Meu objetivo nesta comunicação é trazer à tona a existência de um pensamento sobre a

linguagem na obra de José Saramago. Para empreender do melhor modo possível esta tarefa

dentro dos limites temporais de uma comunicação, minha proposta é observar especificamente

“As intermitências da morte”, romance publicado em 2005. O pressuposto teórico de que parto

é o conceito de crítica de arte imanente apresentado por Walter Benjamin em seus textos de

juventude, para quem a crítica deve ter como ponto de partida elementos oferecidos pelo

próprio objeto para empreender sua análise, em geral, elementos extremos que chamam a

atenção do leitor e que se relacionam entre si constelativamente, delineando um sentido. Esses

elementos devem ser acolhidos como guias para o leitor que quiser percorrer os caminhos da

obra. A escolha pelo romance de 2005 respeita este pressuposto teórico. Desde seu início, o

texto oferece um elemento bastante peculiar que não deve ser ignorado a quem busca ouvir a

obra. Trata-se da epígrafe: “Pensa por ex. mais na morte, - & seria estranho em verdade que

não tivesse de conhecer por esse facto novas representações, novos âmbitos da linguagem”.

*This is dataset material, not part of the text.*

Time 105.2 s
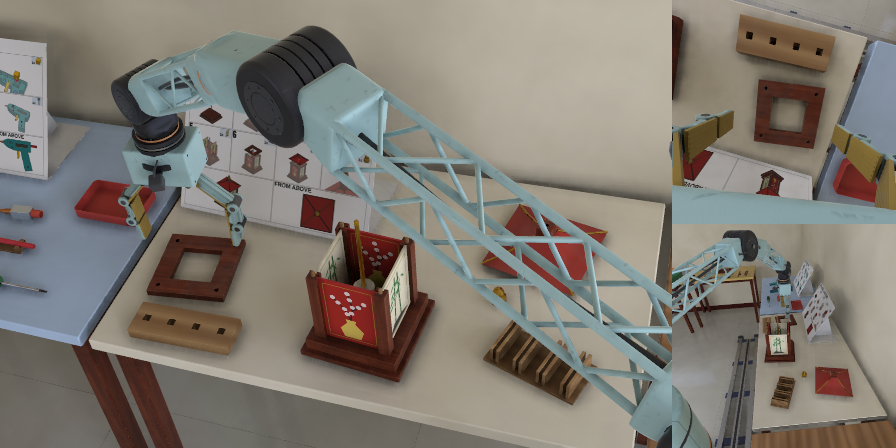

Inicialmente, ela mostra a existência de uma relação necessária entre a morte (protagonista do

enredo ) e a linguagem. Esta relação se aprofunda quando percebemos que ele inscreve um

personagem real da história do pensamento na malha ficcional de seu romance, e não é um

personagem qualquer – trata-se de um filósofo importante especialmente no que diz respeito ao

pensamento ocidental sobre a linguagem, Wittgenstein. Em seu trabalho de 1953, Investigações

filosóficas, ele se ocupa sobretudo da linguagem da vida cotidiana. Na apresentação da tradução

brasileira, Emmanuel Carneiro Leão se refere à linguagem exposta por Wittgenstein de um

modo que permite intuir algo do motivo de sua referência no romance. Ele afirma que “A

linguagem real da vida não considera apenas as estruturas lógicas que se podem ordenar com

perfeição e transparência. A linguagem real da vida se mantém sempre em aberto e abrindo-se

para usos sempre novos e jogos em contínua reformulação. A fonte da vida histórica dos

homens é o caos, no sentido originário da palavra grega. (...) A palavra ‘caos’ tem o mesmo

radical do verbo chasko, que nos remete para a experiência de manter-se continuamente

abrindo-se, de estar, portanto, sempre em aberto. A linguagem real da vida cotidiana é este

poder inaugural do caos, o poder em si indeterminado e indeterminável de toda determinação e

indeterminação. (...) Nas Investigações, a linguagem se torna mais elástica e compreensiva e o

pensamento se transforma cada vez mais em atividade de diferenciar padrões de comportamento

sem propósito lógico ou teórico de combinação. Trata-se de aprendizagem, a aprendizagem de

ver novos modos de ver”. Ao que parece, Saramago assimila esta característica da linguagem

real da vida cotidiana em sua narrativa como linguagem de construção poética quando cria o

universo particular de As intermitências, cujo fundamento é exatamente a (re) criação do

necessário e do contingente. Ele faz isso ao subverter a ordem do mundo humano naquele que

é um de seus aspectos essenciais: a morte se torna contingente, e a vida, necessária.

Palavras-chave: Morte. Linguagem. José Saramago.